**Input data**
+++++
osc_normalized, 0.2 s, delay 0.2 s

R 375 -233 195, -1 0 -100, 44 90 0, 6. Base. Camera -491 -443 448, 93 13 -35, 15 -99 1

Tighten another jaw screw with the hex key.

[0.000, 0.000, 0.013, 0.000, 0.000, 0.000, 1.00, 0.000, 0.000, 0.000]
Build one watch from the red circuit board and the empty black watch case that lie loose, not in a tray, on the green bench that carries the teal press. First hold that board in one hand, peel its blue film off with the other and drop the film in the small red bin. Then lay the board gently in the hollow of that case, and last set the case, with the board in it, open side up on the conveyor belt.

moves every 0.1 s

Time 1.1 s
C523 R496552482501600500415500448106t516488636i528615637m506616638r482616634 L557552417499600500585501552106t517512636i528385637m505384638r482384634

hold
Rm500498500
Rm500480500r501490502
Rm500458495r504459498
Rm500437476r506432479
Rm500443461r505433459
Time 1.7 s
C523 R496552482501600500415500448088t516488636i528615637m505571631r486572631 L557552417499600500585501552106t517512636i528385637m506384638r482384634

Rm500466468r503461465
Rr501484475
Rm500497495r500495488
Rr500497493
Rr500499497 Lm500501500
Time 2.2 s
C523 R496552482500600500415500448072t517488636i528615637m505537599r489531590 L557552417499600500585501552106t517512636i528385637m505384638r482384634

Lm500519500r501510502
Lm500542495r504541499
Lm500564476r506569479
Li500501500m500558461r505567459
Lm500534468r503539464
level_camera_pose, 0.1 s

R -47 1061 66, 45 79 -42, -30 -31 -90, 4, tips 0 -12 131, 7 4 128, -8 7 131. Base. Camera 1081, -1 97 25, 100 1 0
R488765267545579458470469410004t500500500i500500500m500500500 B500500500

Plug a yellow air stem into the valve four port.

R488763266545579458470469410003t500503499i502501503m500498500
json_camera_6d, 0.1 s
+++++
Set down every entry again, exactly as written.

osc_normalized, 0.2 s, delay 0.2 s

R 375 -233 195, -1 0 -100, 44 90 0, 6. Base. Camera -491 -443 448, 93 13 -35, 15 -99 1

Tighten another jaw screw with the hex key.

[0.000, 0.000, 0.013, 0.000, 0.000, 0.000, 1.00, 0.000, 0.000, 0.000]
Build one watch from the red circuit board and the empty black watch case that lie loose, not in a tray, on the green bench that carries the teal press. First hold that board in one hand, peel its blue film off with the other and drop the film in the small red bin. Then lay the board gently in the hollow of that case, and last set the case, with the board in it, open side up on the conveyor belt.

moves every 0.1 s

Time 1.1 s
C523 R496552482501600500415500448106t516488636i528615637m506616638r482616634 L557552417499600500585501552106t517512636i528385637m505384638r482384634

hold
Rm500498500
Rm500480500r501490502
Rm500458495r504459498
Rm500437476r506432479
Rm500443461r505433459
Time 1.7 s
C523 R496552482501600500415500448088t516488636i528615637m505571631r486572631 L557552417499600500585501552106t517512636i528385637m506384638r482384634

Rm500466468r503461465
Rr501484475
Rm500497495r500495488
Rr500497493
Rr500499497 Lm500501500
Time 2.2 s
C523 R496552482500600500415500448072t517488636i528615637m505537599r489531590 L557552417499600500585501552106t517512636i528385637m505384638r482384634

Lm500519500r501510502
Lm500542495r504541499
Lm500564476r506569479
Li500501500m500558461r505567459
Lm500534468r503539464
level_camera_pose, 0.1 s

R -47 1061 66, 45 79 -42, -30 -31 -90, 4, tips 0 -12 131, 7 4 128, -8 7 131. Base. Camera 1081, -1 97 25, 100 1 0
R488765267545579458470469410004t500500500i500500500m500500500 B500500500

Plug a yellow air stem into the valve four port.

R488763266545579458470469410003t500503499i502501503m500498500
json_camera_6d, 0.1 s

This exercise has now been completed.